ASA index-Index of the American Standards Association designating film speed, or sensitivity to light. Higher values indicate higher sensitivity. The ASA index has been replaced by the ISO index.
ATI-Apparent thermal inertia.
atmosphere-Layer of gases that surrounds some planets.
atmospheric correction-Image-processing procedure that compensates for effects of selectivity scattered light in multispectral images.
atmospheric shimmer-An effect produced by the movement of masses of air with different refractive indices, which is most easily seen in the twinkling of stars. Shimmer results in blurring on remotely sensed images, and is the ultimate control over the resolution of any system
atmospheric window-Wavelength interval within which the atmosphere readily transmits electromagnetic radiation.

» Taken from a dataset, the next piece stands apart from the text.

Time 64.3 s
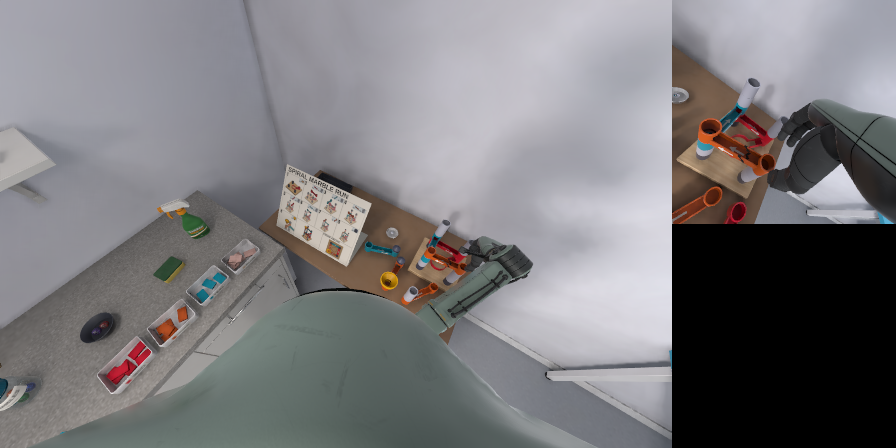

attitude-Angular orientation of remote sensing system with respect to a geographic reference system.
AVHRR-Advanced Very High Resolution Radiometer, a multispectral imaging system carried by the TIROS-NOAA series of meteorological satellites.
AVIRIS-Airborne visible and infrared imaging spectrometer.
azimuth-Geographic orientation of a line given as an angle measured in degrees clockwise from north.
azimuth direction-In radar images, the direction in which the aircraft is heading. Also called flight direction.
azimuth resolution-In radar images, the spatial resolution in the azimuth direction
background-Area on an image or the terrain that surrounds an area of interest, or target.
backscatter-In radar, the portion of the microwave energy scattered by the terrain surface directly back toward the antenna.
backscatter coefficient-A quantitative measure of the intensity of energy returned to a radar antenna from the terrain.
band-A wavelength interval in the electromagnetic spectrum. For example, in Landsat images the bands designate specific wavelength intervals at which images are acquired.
base-height ratio-Air base divided by aircraft height. This ratio determines vertical exaggeration on stereo models.
batch processing-Method of data processing in which data and programs are entered into a computer that carries out the entire processing operation with no further instructions.
bathymetry-Configuration of the seafloor.
beam-A focused pulse of energy.
bin-One of a series of equal intervals in a range of data, most commonly employed to describe the divisions in a histogram.
binary-Numerical system using the base 2.
bit-Contraction of binary digit, which in digital computing represents an exponent of the base 2.
blackbody-An ideal substance that absorbs all the radiant energy incident on it and emits radiant energy at the maximum possible rate per unit area at each wavelength for any given temperature. No actual substance is a true blackbody, although some substances, such as lampblack, approach its properties.
blind spot-The point of the optic nerve to the retina where no radiation is detected by the eye.
brightness-Magnitude of the response produced in the eye by light.
brute-force radar-See real-aperture radar.